At the time of launch, it included all 13 of Scotland’s established UNESCO designated sites. The Flow Country, Perth City of Craft and Folk Art and Isle of Arran Geopark have subsequently been added to the reworked UNESCO Trail which has been embedded on visitscotland.com. The trail includes World Heritage Sites, Biospheres, Global Geoparks and Creative Cities.

The trail has received numerous accolades including a prestigious international award for responsible tourism (‘Tourmag - Césars du Voyage Responsible' Award’, Marseille March 2023), the Santagata Foundation Award and Wanderlust Sustainability Award (both November 2022). 

Find out more about Scotland's UNESCO Trail

UNESCO trail

What were the objectives of Scotland's UNESCO Trail?

The project was led and facilitated by VisitScotland in partnership with the Scottish Government, the UK National Commission for UNESCO, Historic Environment Scotland, NatureScot, the National Trust for Scotland and Scotland’s UNESCO designations. It was the first time UNSECO designations had collaborated on a single project.

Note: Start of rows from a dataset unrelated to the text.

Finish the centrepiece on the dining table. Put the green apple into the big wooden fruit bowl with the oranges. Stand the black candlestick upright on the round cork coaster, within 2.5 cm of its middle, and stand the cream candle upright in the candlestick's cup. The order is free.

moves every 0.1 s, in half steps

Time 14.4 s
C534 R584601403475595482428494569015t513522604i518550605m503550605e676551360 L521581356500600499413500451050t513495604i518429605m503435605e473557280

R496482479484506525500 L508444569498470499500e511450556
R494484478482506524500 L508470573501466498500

The UNESCO Trail Strategic Business Plan, published in 2020, outlined clear objectives for the initiative. A few of the key aims were to:

  • encourage collaborative working between designations and the wider tourism sector
  • identify sustainable characteristics and opportunities for local businesses to contribute or be involved
  • engage industry in Scotland
  • engage with and involve local communities

Industry collaboration and the evaluation results

Today (17 July), we have published an evaluation of Scotland’s UNESCO Trail which looks at these strategic objectives. This report demonstrates where the UNESCO Trail has contributed the greatest influence and impact. 

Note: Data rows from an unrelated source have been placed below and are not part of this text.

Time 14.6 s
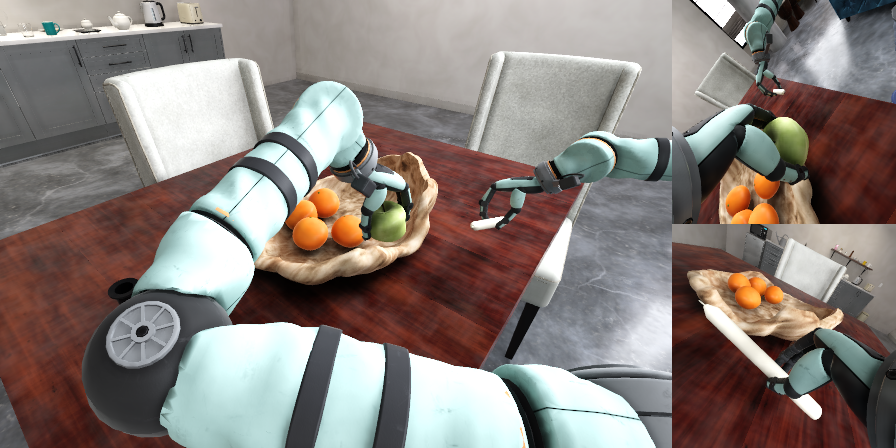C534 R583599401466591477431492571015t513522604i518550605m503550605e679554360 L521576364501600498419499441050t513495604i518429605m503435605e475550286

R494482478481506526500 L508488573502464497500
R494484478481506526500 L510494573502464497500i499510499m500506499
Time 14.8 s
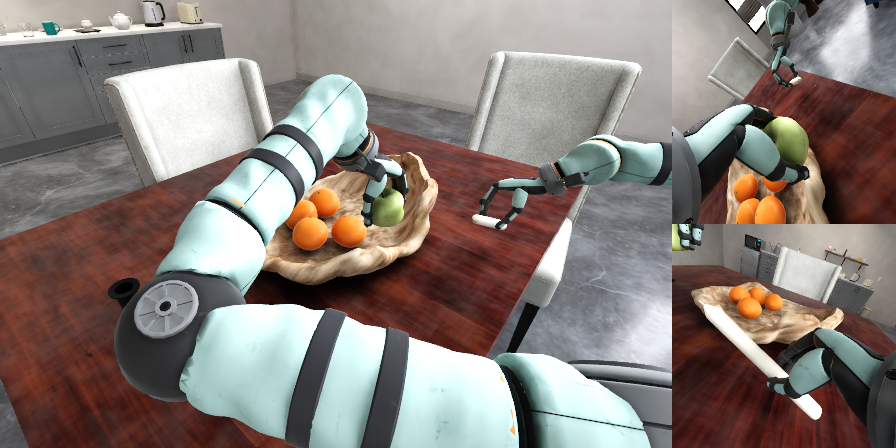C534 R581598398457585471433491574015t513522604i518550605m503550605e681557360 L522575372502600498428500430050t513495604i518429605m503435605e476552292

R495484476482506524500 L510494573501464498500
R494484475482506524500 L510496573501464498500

Feedback from partners and designations in the impact report highlighted a strong consensus on the positive impact of collaborative working.

The evaluation report found that the goal of encouraging collaborative working between designations and the wider tourism sector “was fully achieved”.

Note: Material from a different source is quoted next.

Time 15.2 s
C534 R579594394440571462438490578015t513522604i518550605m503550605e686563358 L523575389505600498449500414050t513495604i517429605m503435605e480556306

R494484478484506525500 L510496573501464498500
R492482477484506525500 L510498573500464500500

100% of designations agreed that the trail had "successfully established new and productive working relationships both between sites and across the wider tourism sector".

It was also demonstrated that promoting the trail has improved links and engagement with similar international designations. An example of this is the 'UNESCO Creative Cities Network' (UCCN) which includes a sub-cluster of 71 cities focused on music, established to foster international cooperation and collaboration among cities.

King Tuts music venue

Pictured: King Tuts in Glasgow (UNESCO City of Music). Credit: Glasgow Life / Cameron James Brisbane

UNESCO Impact Report

Published July 2025

Key feedback from the report

  • "UNESCO Scotland group didn't exist prior to the Trail and since then it has continued to meet, resulting in additional collaborative projects. This is the largest advantage of the Trail we have seen so far."

    "Internally, we use the Trail to connect and collaborate with other sites in ways we would not have previously.’’

    "Nationally and locally, it's been a brilliant way of linking the different UNESCO designations, and understanding the aims of UNESCO better.’’

    "It definitely helped with engaging communities. It's one of the key things mentioned to community groups that helps elevate why we're a special region.’’

    "It has been good for local businesses, and especially that our supporters were included in the microsite via a link (with no obligation to join Green Tourism or VS).’’

Partnership working is at the heart of all that we do, and the Trail was a real collaboration between the industry, our national partners, UNESCO sites and the Scottish Government to raise our destination’s profile on the global stage.

These results show that it not only captured the imagination of our visitors but helped develop new relationships between UNESCO sites and the wider tourism sector.